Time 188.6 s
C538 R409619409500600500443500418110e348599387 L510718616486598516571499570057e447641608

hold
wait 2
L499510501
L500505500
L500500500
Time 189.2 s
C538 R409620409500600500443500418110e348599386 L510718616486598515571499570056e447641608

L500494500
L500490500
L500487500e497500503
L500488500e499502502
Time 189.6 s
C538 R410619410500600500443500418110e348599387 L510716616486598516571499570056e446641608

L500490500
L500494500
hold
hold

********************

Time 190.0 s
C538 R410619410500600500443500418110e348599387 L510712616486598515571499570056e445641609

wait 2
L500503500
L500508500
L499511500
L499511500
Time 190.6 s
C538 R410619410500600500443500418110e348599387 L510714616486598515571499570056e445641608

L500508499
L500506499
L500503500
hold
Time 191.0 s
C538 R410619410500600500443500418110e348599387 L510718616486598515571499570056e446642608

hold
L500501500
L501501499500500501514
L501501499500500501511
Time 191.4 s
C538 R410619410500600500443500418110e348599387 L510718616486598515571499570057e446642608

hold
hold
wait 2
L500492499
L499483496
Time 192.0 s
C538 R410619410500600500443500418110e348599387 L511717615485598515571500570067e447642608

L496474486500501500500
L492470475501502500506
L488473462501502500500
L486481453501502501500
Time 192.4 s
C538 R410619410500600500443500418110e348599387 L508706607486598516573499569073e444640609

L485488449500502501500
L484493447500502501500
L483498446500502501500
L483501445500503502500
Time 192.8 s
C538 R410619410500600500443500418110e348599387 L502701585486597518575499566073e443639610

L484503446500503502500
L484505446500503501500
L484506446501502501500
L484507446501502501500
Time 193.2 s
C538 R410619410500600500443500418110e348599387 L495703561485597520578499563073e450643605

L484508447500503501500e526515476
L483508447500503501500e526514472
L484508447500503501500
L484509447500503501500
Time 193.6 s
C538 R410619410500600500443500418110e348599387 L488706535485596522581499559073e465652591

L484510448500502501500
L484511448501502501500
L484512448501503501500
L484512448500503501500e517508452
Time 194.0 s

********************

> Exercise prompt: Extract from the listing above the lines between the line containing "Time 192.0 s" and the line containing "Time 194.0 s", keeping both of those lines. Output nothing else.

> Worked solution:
Time 192.0 s
C538 R410619410500600500443500418110e348599387 L511717615485598515571500570067e447642608

L496474486500501500500
L492470475501502500506
L488473462501502500500
L486481453501502501500
Time 192.4 s
C538 R410619410500600500443500418110e348599387 L508706607486598516573499569073e444640609

L485488449500502501500
L484493447500502501500
L483498446500502501500
L483501445500503502500
Time 192.8 s
C538 R410619410500600500443500418110e348599387 L502701585486597518575499566073e443639610

L484503446500503502500
L484505446500503501500
L484506446501502501500
L484507446501502501500
Time 193.2 s
C538 R410619410500600500443500418110e348599387 L495703561485597520578499563073e450643605

L484508447500503501500e526515476
L483508447500503501500e526514472
L484508447500503501500
L484509447500503501500
Time 193.6 s
C538 R410619410500600500443500418110e348599387 L488706535485596522581499559073e465652591

L484510448500502501500
L484511448501502501500
L484512448501503501500
L484512448500503501500e517508452
Time 194.0 s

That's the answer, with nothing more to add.